Social worker struck off for making indecent images

Social worker concedes he should be struck off for making indecent images of children

Published on 27th February 2019

A social worker has acknowledged that he should be struck off the Health and Care Professions Council register after making indecent images of children.

Simon Cartland was convicted of making two indecent photographs of a child specifically category A movies and  two indecent photographs of a child specifically category C images, contrary to sections 1 (1) (a) and 6 of the Protection of Children Act 1978 at Guilford Crown Court in April 2018.

In a letter dated 17 October 2018 to the HCPC, Mr Cartland stated, “From the onset of my self-referral, I have been clear that my behaviour has only one course of action for HCPC to exercise, which is to strike me off the Register.”

Mr Cartland was employed as Head of Learning Disabilities at Hampshire Council's Adults’ Health and Care. On 2 April 2018, he wrote to the HCPC making a self-referral notifying the regulator that, on 23 March 2018, he had been charged with two criminal offences relating to the downloading and viewing of indecent images of children.

Mr Cartland said that he had received a summons to appear before Guildford Magistrates’ Court on 17 April 2018 and confirmed that he would be pleading guilty to these charges.

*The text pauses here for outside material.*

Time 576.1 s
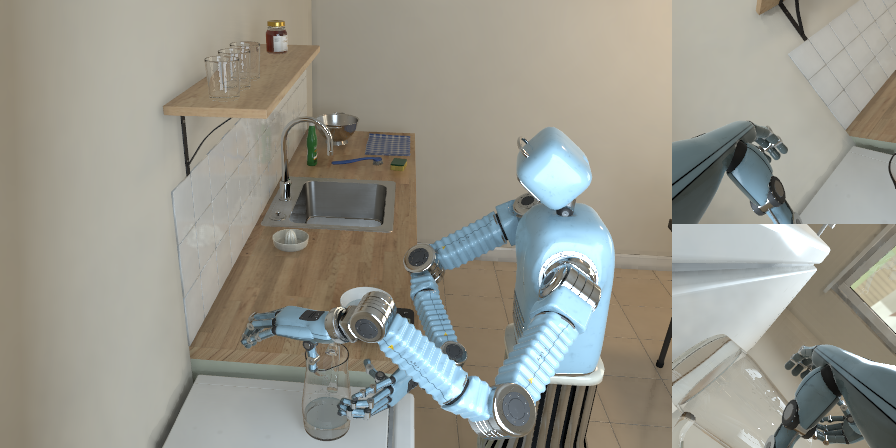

He attached a letter dated 28 March 2018 that he submitted to his employer which stated: “I am ashamed to report to you that I accept both of charges against me, as I was solely responsible for downloading and viewing all four images.

"The realisation and horror of the absolute hurt, anger and deep pain that I have caused my husband, family and friends and no doubt work colleagues, in addition to those service users I have served in Hampshire, is and will be immeasurable and understandably will always remain.

"Furthermore I fully accept that my behaviour has perpetrated the on going harm and abuse of children and though I am engulfed in feelings of utter remorse and shame, I am committed to face the consequences of my actions and will reflect and learn from them until the day I die.

"Similarly I acknowledge that my behaviour and actions constitutes a complete breach of trust, values and professional responsibilities, including that of a Social Worker and as a senior leader and employee of Hampshire Adults’ Health and Care and is equally an absolute breach of standards of the Health and Care Professions Council and rightly struck off the HCPC register.(sic)”

On 17 April 2017, Mr Cartland entered guilty pleas to both charges and, on 8 May 2018, was sentenced to a Community Order with a Rehabilitation Activity Requirement and an Unpaid Work Requirement (80 hours) for a period of 12 months. He was also made subject to a Sexual Harm Prevention Order for a period of five years and required to register with the police in accordance with the Sexual Offences Act 2003 for a period of five years.

The Panel concluded that Mr Cartland's fitness to practise as a social worker was at the time, and remained, impaired on public protection grounds, not least because practising as a social worker could bring him into contact with young children, but also because of the impact on service users of learning that a social worker had behaved in this way.

The Panel identified the following aggravating factors in the case:

- A gross breach of trust
- Behaviour that actively undermined the profession and caused harm to the profession, service users and his employer.
- He held a senior role with the Council and would be expected to set an example.

The Panel considered the following mitigating factors:
- Mr Cartland had no previous disciplinary matters
- He had co-operated with police, employer and regulator
- Some, albeit not fully developed, insight
- Remorse
- A realistic acknowledgement that his position is no longer compatible with being a social worker.

Guidance in the ISP on making a Striking Off Order states that: "The HCPC considers that any offence relating to child [sexual abuse imagery] involves some degree of exploitation or abuse of a child and, therefore, that conviction for such an offence is a serious matter which undermines the public’s trust in registrants and public confidence in the profession concerned."

The Panel concluded that, in light of the seriousness of the behaviour and the limited insight and remediation, there is a real risk that the behaviour would be repeated. Therefore they decided that the only appropriate sanction in this case was to make a Striking Off Order.